We find evidence of learning: politicians updated their views on the importance that voters attach to environmental issues, and politicians also updated their own views on these issues. Relative to control politicians, treatment politicians were 8.7 percentage points more likely to indicate that climate change and pollution were very important issues for voters. Politicians were also 8.7 percentage points more likely to hold these beliefs themselves.

But politicians were not called to action. We detected no additional support for specific environmental policies, including a carbon tax or deforestation ban. Forest protections are particularly important in the Indonesia context, where the palm oil industry drives large-scale land clearing (Hsiao 2024). We also asked politicians whether extreme heat, flooding, sea level rise, deforestation, and pollution were issues that ‘merited policy attention’, which is a much lower bar than the difficult task of policy implementation. We still detected no additional support along these margins.

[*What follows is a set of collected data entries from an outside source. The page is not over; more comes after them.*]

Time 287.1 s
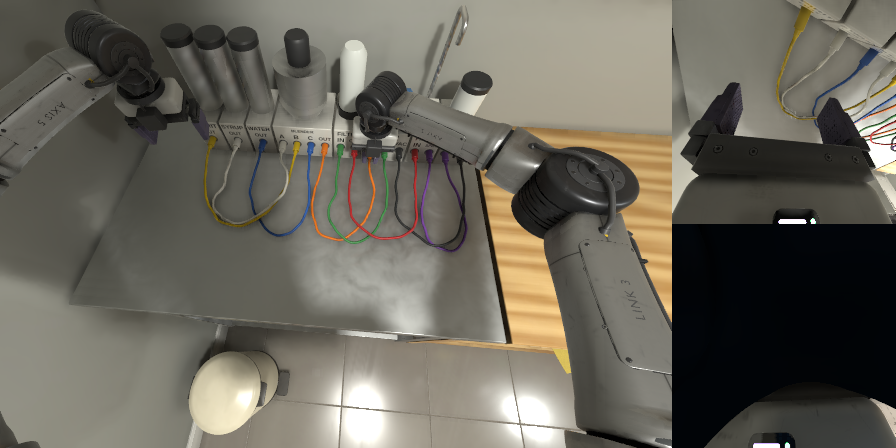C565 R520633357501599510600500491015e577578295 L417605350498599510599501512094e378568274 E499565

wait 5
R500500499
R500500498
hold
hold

That is, we find that politicians are reticent to act, even when voters demand action and we communicate this demand to politicians. Our final set of results highlight the costs of policy action:

  1. Our intervention only induced policy support among politicians that grossly underestimated voter demand. Politicians otherwise find it too costly to change policy platforms.
  2. Our intervention only induced policy support in regions with limited elite capture. Agribusiness interests otherwise create political headwinds for environmental protection.
  3. Voters and politicians do align in their rank ordering of policy issues. If policy action faces fiscal constraints, then environmental inaction may allow progress in other domains. Inaction is inefficient in the first and second cases, but it need not be in the third.

Global lessons for climate policy

Our research connects to ongoing debates on the drivers of environmental inaction and the desire to spur change. Our main contribution is to show that existing explanations related to preferences, perceptions, and policy costs are independently insufficient. Climate action requires progress on all fronts. In this moment of heightened political tension, Indonesia offers global lessons and potential solutions.

References

Balboni, C, R Burgess, and B Olken (2025), “The origins and control of forest fires in the tropics,” Review of Economic Studies.

Global Forest Watch (2024), “Tree cover loss in Indonesia.”

Hsiao, A (2024), “Coordination and commitment in international climate action: Evidence from palm oil.”

Hsiao, A (2025), “Sea level rise and urban adaptation in Jakarta.”

Hsiao, A and N Kuipers (2025), “Climate crisis and policy inaction in Indonesia,” American Journal of Political Science.

IQAir (2023), "World air quality report: Region and city PM2.5 ranking."